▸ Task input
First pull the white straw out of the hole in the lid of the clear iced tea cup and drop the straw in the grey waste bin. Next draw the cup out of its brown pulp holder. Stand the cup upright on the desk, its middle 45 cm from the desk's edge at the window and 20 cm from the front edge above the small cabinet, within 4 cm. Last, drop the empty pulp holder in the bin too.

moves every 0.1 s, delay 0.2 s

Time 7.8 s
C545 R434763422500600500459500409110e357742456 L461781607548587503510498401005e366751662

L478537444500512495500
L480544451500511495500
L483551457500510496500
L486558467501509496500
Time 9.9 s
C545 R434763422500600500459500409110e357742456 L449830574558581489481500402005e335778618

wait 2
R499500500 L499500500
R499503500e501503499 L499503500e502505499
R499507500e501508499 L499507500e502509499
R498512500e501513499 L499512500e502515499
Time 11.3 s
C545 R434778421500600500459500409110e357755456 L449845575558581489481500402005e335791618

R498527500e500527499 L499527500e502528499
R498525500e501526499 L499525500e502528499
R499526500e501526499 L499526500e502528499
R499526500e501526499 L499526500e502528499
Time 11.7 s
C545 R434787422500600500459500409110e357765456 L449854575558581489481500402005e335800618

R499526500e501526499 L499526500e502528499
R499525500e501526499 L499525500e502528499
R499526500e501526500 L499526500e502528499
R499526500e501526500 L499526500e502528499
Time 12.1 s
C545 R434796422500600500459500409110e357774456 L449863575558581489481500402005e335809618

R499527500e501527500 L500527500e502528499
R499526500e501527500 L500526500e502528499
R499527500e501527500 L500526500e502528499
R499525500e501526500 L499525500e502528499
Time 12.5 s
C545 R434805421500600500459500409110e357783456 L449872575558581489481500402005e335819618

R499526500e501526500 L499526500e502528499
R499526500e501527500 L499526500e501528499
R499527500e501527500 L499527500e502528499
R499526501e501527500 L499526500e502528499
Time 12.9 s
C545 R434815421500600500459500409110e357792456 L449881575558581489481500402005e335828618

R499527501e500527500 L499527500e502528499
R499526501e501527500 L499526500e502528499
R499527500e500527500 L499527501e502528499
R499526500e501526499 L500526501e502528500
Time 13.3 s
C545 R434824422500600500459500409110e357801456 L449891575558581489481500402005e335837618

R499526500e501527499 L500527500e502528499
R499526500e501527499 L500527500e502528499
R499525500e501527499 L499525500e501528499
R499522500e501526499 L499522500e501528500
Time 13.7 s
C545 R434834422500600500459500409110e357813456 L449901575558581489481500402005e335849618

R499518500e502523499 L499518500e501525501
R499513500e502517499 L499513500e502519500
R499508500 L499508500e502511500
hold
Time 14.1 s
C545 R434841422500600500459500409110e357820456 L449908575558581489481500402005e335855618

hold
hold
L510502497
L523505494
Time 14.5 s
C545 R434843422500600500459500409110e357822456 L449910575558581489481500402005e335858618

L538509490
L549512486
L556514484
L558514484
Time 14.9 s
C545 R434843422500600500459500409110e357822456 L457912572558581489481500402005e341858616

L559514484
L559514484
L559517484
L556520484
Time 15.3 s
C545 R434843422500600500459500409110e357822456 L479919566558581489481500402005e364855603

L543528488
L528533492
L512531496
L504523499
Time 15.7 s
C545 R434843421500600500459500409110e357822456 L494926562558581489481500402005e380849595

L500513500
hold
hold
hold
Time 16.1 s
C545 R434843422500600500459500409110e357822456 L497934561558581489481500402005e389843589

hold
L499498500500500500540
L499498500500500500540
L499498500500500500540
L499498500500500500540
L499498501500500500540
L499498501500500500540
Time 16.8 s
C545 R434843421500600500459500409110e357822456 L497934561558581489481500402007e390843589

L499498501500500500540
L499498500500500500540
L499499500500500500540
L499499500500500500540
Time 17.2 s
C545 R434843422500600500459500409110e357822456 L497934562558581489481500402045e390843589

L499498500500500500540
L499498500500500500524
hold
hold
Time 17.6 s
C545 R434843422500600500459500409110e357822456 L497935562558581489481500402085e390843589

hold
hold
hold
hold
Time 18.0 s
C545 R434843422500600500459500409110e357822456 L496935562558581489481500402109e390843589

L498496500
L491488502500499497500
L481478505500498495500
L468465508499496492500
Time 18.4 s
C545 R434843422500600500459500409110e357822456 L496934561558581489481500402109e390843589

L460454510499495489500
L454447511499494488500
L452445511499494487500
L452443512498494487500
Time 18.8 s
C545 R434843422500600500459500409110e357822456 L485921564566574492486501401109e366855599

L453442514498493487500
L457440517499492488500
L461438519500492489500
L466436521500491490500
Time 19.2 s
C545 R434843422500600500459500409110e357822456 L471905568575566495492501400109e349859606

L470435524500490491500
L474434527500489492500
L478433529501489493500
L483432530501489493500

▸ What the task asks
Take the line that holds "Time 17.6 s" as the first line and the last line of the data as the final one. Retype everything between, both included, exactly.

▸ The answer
Time 17.6 s
C545 R434843422500600500459500409110e357822456 L497935562558581489481500402085e390843589

hold
hold
hold
hold
Time 18.0 s
C545 R434843422500600500459500409110e357822456 L496935562558581489481500402109e390843589

L498496500
L491488502500499497500
L481478505500498495500
L468465508499496492500
Time 18.4 s
C545 R434843422500600500459500409110e357822456 L496934561558581489481500402109e390843589

L460454510499495489500
L454447511499494488500
L452445511499494487500
L452443512498494487500
Time 18.8 s
C545 R434843422500600500459500409110e357822456 L485921564566574492486501401109e366855599

L453442514498493487500
L457440517499492488500
L461438519500492489500
L466436521500491490500
Time 19.2 s
C545 R434843422500600500459500409110e357822456 L471905568575566495492501400109e349859606

L470435524500490491500
L474434527500489492500
L478433529501489493500
L483432530501489493500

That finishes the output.